Przejdź do treści
Przejdź do stopki

Obietnica dotrzymana

Treść

Przed wylotem do Japonii na mecze inaugurujące zmaganie w grupie B Ligi Światowej nasi siatkarze mówili głośno: interesują nas tylko dwa zwycięstwa. Obietnicy dotrzymali.

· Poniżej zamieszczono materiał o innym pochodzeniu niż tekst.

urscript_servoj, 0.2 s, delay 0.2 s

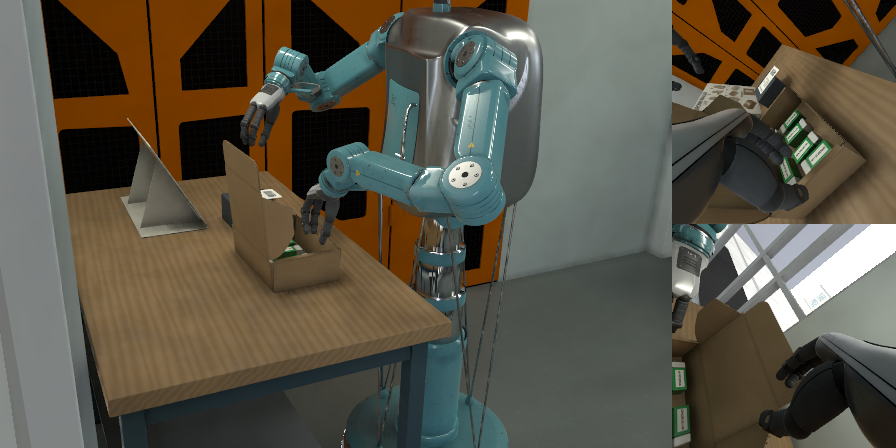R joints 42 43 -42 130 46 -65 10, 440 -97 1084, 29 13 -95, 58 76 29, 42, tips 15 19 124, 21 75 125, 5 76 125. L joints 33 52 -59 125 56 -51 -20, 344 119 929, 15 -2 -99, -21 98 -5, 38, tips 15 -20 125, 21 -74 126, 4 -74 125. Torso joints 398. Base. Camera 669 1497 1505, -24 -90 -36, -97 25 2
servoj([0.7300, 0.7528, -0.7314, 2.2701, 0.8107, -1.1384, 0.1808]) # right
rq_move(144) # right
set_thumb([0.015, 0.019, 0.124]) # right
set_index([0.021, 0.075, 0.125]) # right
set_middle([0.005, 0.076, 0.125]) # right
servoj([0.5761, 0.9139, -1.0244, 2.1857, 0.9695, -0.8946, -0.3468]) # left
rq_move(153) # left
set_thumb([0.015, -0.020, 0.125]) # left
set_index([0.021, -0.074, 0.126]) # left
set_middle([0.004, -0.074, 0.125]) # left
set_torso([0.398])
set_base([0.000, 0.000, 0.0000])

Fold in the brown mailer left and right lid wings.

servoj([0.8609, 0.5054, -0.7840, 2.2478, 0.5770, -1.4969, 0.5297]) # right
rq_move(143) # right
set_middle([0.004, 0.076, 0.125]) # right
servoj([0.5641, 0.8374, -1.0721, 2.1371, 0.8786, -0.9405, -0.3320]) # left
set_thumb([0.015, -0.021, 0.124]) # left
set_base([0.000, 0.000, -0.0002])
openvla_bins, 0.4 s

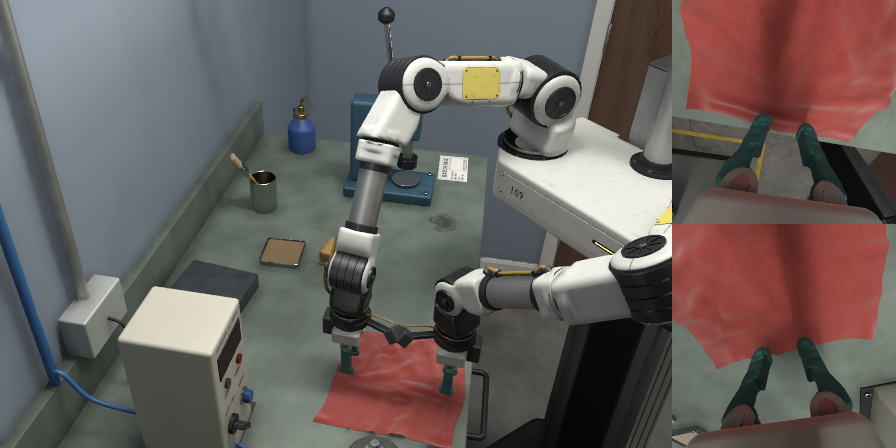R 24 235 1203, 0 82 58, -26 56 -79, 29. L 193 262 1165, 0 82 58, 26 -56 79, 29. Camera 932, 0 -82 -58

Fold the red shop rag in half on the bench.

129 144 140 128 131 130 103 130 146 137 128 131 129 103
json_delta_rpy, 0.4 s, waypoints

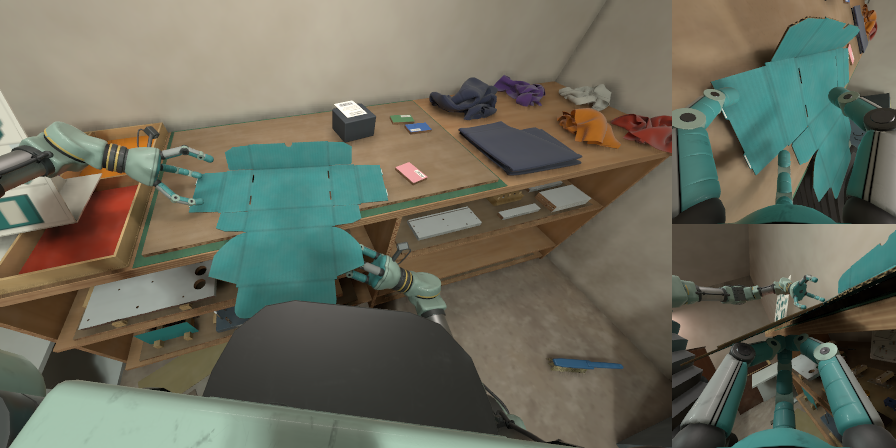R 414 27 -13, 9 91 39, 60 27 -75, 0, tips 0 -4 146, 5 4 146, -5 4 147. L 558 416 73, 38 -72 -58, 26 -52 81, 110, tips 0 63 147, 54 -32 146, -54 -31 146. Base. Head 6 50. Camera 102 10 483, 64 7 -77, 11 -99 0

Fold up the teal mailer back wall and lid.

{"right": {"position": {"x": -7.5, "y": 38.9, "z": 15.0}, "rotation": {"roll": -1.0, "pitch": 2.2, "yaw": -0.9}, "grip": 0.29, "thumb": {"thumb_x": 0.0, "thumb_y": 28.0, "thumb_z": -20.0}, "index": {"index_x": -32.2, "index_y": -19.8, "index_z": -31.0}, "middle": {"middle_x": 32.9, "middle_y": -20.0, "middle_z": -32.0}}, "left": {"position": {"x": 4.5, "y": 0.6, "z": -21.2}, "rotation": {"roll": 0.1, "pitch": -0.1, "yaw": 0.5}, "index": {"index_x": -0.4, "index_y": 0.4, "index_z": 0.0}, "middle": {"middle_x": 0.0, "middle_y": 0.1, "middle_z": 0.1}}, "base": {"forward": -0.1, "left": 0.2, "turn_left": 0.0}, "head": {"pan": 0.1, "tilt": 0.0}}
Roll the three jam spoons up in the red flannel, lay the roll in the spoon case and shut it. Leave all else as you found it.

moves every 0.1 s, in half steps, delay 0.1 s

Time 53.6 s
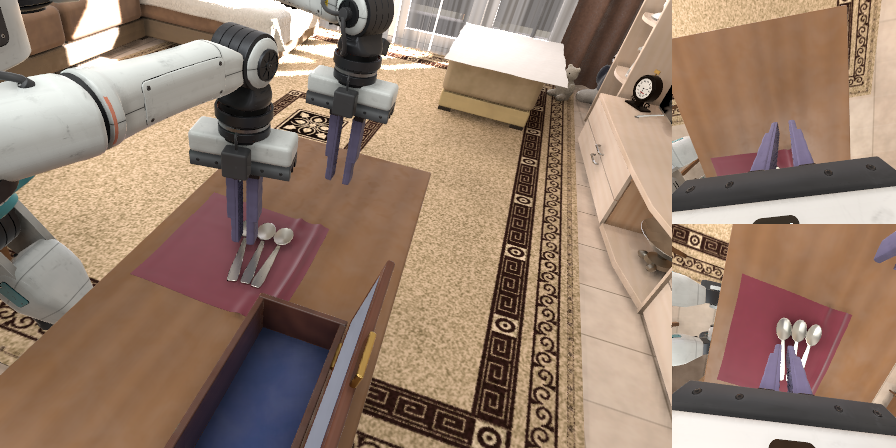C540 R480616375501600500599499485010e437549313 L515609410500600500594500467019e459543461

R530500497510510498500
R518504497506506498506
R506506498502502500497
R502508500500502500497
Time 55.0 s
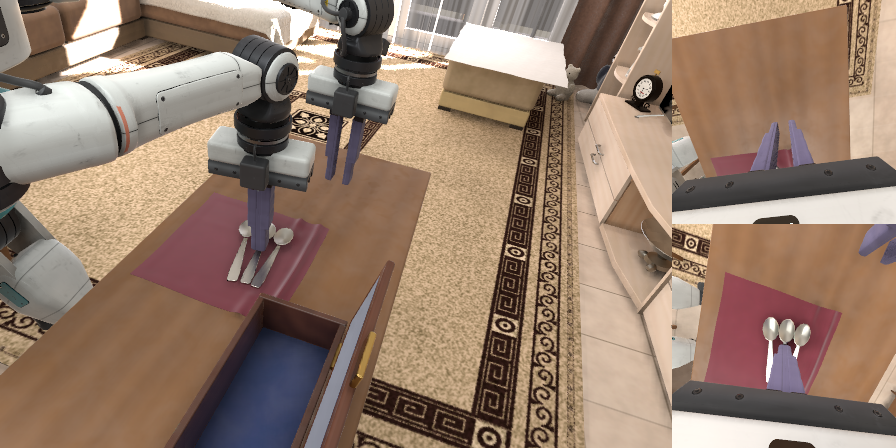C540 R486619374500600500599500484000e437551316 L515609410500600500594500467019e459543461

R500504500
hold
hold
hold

Polacy byli faworytami pojedynków z Japonią. Zespół gospodarzy jest w fazie przebudowy, po nieudanych zmaganiach o olimpijski awans pożegnano się z trenerem i kilkoma zawodnikami. Mecze z Polską miały zatrzeć złe wrażenie, na szczęście nasi nie pozostawili złudzeń, kto jest lepszy. Nie znaczy to jednak, że podopieczni Stanisława Gościniaka zagrali bezbłędnie. Po raz kolejny pokazali bowiem, że potrafią zafundować sobie i kibicom niepotrzebne emocje (m.in. przegrywając wygranego zdawało się seta), popełnili też sporo błędów, popsuli kilka zagrywek. Z drugiej strony plusów było więcej, stąd dwa ważne zwycięstwa. W kluczowych momentach decydujące okazywało się doświadczenie Piotra Gruszki i kolegów, dojrzałość, mądrość w grze. Były momenty świetnej gry, świetnych zagrywek (przede wszystkim Sebastiana Świderskiego we wczorajszym pojedynku), udanych bloków.
W sobotę wszystko rozpoczęło się po myśli gospodarzy. Wygrali pierwszą partię, w drugiej mieli piłkę setową. Na szczęście wtedy klasę pokazał Dawid Murek i po dramatycznej końcówce lepsi okazali się Polacy. Decydująca okazała się trzecia odsłona. Od stanu 11:11 nastąpił ekspresowy "odjazd" podopiecznych Gościniaka, który podłamał Japończyków. W czwartym secie zanosiło się na kolejną emocjonującą końcówkę (było po 20), na szczęście obyło się bez niej.
Wczorajszy mecz rozpoczął się z kolei bardzo dobrze dla nas. Łatwo wygrany pierwszy set dał nadzieję na równie łatwe zwycięstwo w całym meczu. Niesieni dopingiem kibiców gospodarze nie poddali się jednak. W drugiej partii wykorzystali rozluźnienie Polaków i objęli prowadzenie 20:12. Gdy nasi doprowadzili do remisu 24:24, wydawało się, że muszą rozstrzygnąć seta na swoją korzyść. Nic z tego. Dramatyczna była też kolejna partia. Polska prowadziła 24:21, miała wszystkie atuty w ręku, ale po chwili było 25:24 dla przeciwników. Rozpoczęło się widowisko nie dla sercowców. Jedni i drudzy świetne zagrania przeplatali prostymi błędami, mylili się sędziowie, na szczęście w końcówce górę wzięło doświadczenie Polaków.
Po złym w naszym wykonaniu czwartym secie o wyniku decydował tie break. Przy stanie 4:3 dla gospodarzy na zagrywce stanął Świderski i dał prawdziwy pokaz, siejąc zniszczenie po drugiej stronie siatki. Do jego poziomu dorównali koledzy, stąd łatwe i zdecydowane zwycięstwo Polaków.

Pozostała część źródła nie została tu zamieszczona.